今日は、最後の京都旅行記ですが、伏見稲荷大社の「お山めぐり」について書きます。
京都旅行で伏見稲荷大社に参拝したことは、先週書きました。
この伏見稲荷大社御参拝では、できれば稲荷山山頂である一ノ峰までお参りしたいと思っていました。
伏見稲荷大社は千本鳥居で有名な奥社奉拝所までは簡単にお参りできます。
この奥社奉拝所から先にある一ノ峰、二ノ峰、三ノ峰などを巡るのがいわゆる「お山めぐり」です。
稲荷山は標高233メートルですが、下写真の境内案内図でお分かりになるように、稲荷山の頂上まで伏見稲荷大社の境内のようです。
正規のルートをめぐって全長4キロ、2時間程度で参拝できるということでした。
そこで、時間の関係もあるので、登れるところまで登ろうというつもりで登り始めましたが、結局、途中の眼力社まで登った所で引き返しました。
そこで、途中までの記録ですが、主なお社である「熊鷹社」「三徳社」「大杉社」「眼力社」について書きます。

熊鷹社
「熊鷹大神」でローソクなど供え、願い事・頼み事などのお祈りを済ませ、難切り不動尊の横、池の畔で拍手を2回打つと幸運を示す方角よりコダマが返ってくると言う。
また、コダマが近くより返って来たように思うと願い事は早く叶い、遠くから返って来たように思うと願い事の成就は遅くなると言う古くからの言い伝えがあります。
そのほか、尋ね人のある人が池の畔で拍手を打つと反響する方角に必ず手がかりが得られるといった話もあるようです。
熊鷹社は茶店のすぐ目の前に鎮座していますので、全体像を撮るのが難しかったです。
右上の写真をみていただくと右側の茶店と左側の熊鷹社が近接しているのがわかると思います。
三徳社
三徳社とは、社前の茶店の奥様のお話では、三徳すなわち「衣食住」に御利益のある神様だとのことです。
それぞれの社の前には茶店があり、供え物、鳥居、軽食等を販売しています。
この三徳社の前の茶店の奥様と休憩しながらお話をしましたが、茶店に実際に住んでいるとのことで、お土産品や食材等はすべて人力で運び上げるとのことでした。
「結構大変なことです」と言っていました。そうだろうと思いました。
大杉社
稲荷山の杉を持ち帰り、庭に植えておいて枯れなければ願いが叶うと言われていて、これは「験(しるし)の杉」といわれています。
現在は枯れてしまっていますが、依然として御神木としてお祀りされています。
本殿の横・後ろからみると御神木がよくわかります。
大杉社では、あらゆる病気の平癒に霊験があるそうです。
そのほか、名前から製材関係・建築関係の人々の信仰が厚いそうです。
眼力社
そのため、眼病に悩む人の参拝が多い様です・
また商売の目先がきくようなる御利益もあると書いてあり、企業経営者や相場関係の崇敬者が多いようです。

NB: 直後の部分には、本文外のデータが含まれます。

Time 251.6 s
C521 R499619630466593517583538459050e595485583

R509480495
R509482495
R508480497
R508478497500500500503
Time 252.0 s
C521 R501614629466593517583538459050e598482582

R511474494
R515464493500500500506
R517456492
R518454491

さらに、入試・就職・結婚の願いが叶う「願力」の御利益もあるそうです。
ここまで、登ってきて時間がないので、引き返すことにしました。
眼力社・大杉社の少し手前に、四つ辻という場所があります。
名前の通り、「お山巡り」のための路が四方から合流する場所です。
ここからは京都市中が見下ろせるビューポイントです。
見晴らしがよく茶店もあり、良い休憩場所ですが、ここまで登ってくるのは、それなりに大変です。

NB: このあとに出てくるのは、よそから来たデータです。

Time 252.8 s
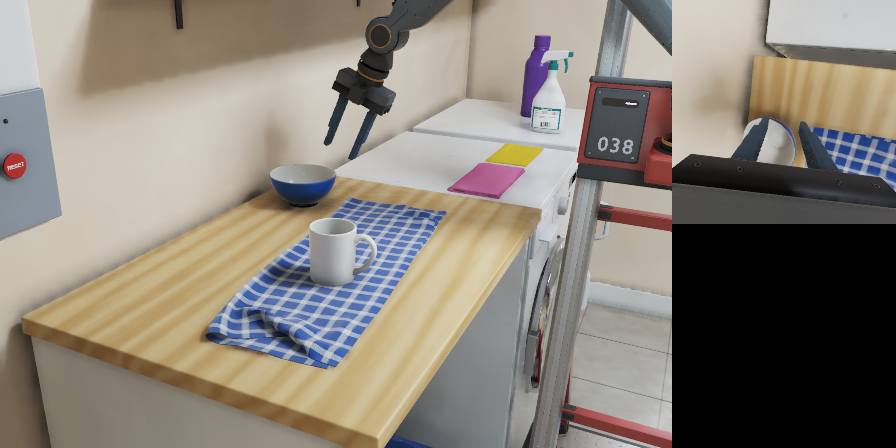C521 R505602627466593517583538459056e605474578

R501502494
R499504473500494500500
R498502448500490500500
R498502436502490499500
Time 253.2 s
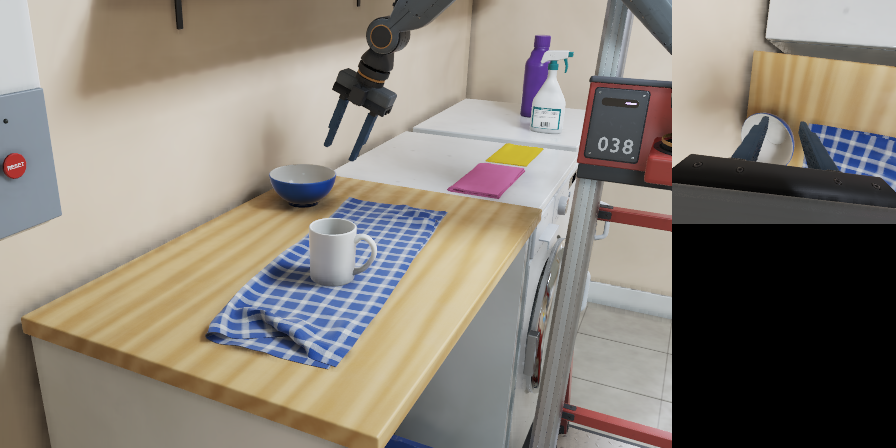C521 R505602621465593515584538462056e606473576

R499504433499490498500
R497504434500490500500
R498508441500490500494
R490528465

右写真は熊鷹社から三徳社に至る途中の参拝路ですが、それなりの急坂であることがわかると思います。
清少納言も、伏見稲荷大社に参拝して「お山めぐり」にチャレンジしましたが、苦労したようです。
「枕草子 第一五八段 うらやましげなるもの」のなかで次のように書かれています。
稲荷に思ひおこしてまうでたるに、中のみやしろのほど、わりなうくるしきを、念じのぼるに、いささか苦しげもなく、おくれて来るとみる者どもの、ただ行きに先立ちてまうづる、いとめでたし。(後略)」
私も清少納言とほぼ同じ心境でした。